In the previous step, if you look at the returned result, you'll notice there are only 20 rows of
data returned even though we expect there to be many more. This is due to a default limit that
restricts the api from returning more than 20 records. To remove this limit, add the querystring
parameter limit=-1
. Please note that you might receive a lot of data when you remove this
limit. You should filter your results in some way to prevent your script from crashing due to
receiving too much data at once.
#
request = client.get("https://hecate.hakai.org/api/eims/views/output/chlorophyll?survey=KWAK&date>=2016-01-01&date<2017-01-01&limit=-1")
data = request.json() # The data variable now contains all the 2016 KWAK chlorophyll data
# This will print about 316 data records of chlorophyll data from the KWAK survey collected in 2016
print(data)
Note: Default limit
By default, all urls will only return 20 records. The reason for this is that if all records
where returned, you might for example request a million rows of CTD data at once and cause your
script and the api service to crash. Fortunately, the API will restart itself if this happens,
but you may need to force close your script to recover. To avoid this, you must add filters to
your request as in the above tutorial to reduce the number of records returned before adding the
query string parameter limit=-1
to turn off the default sample restriction. For more details
about the ways you can filter data, see the querying data documentation.

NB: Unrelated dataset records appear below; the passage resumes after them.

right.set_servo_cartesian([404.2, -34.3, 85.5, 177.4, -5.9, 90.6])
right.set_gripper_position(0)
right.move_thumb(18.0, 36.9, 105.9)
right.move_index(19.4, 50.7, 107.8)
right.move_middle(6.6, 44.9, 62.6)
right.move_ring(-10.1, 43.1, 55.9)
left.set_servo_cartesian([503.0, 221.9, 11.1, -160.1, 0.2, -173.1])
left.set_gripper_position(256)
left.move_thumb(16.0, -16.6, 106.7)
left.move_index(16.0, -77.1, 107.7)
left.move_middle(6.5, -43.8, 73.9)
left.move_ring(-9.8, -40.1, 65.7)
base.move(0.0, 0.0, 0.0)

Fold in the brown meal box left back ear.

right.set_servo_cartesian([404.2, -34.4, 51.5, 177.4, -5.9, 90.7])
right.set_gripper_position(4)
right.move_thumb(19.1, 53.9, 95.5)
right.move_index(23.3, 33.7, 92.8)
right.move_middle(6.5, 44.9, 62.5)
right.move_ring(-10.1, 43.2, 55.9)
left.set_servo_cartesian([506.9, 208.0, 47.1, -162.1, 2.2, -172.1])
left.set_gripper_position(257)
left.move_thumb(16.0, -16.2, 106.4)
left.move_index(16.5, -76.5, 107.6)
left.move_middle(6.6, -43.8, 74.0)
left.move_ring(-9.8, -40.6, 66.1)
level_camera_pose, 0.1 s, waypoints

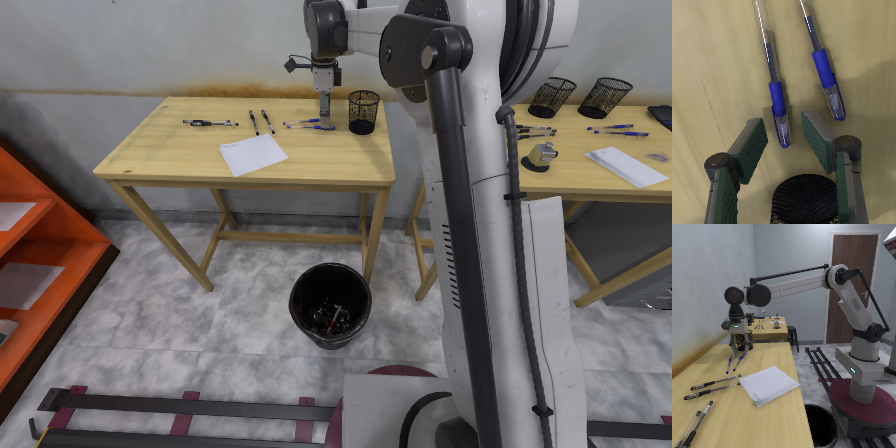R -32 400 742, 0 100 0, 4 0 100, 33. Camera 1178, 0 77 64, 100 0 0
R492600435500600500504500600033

Why is there a default limit?
The default limit stops people from requesting too much data at once. If you request too much data at once, you might cause the api service to crash. If this happens, it will automatically restart, but you will end up waiting a long time, and eventually get an error message instead of the data you were expecting. To avoid this, you must add filters to your request as in the above tutorial to reduce the number of records returned.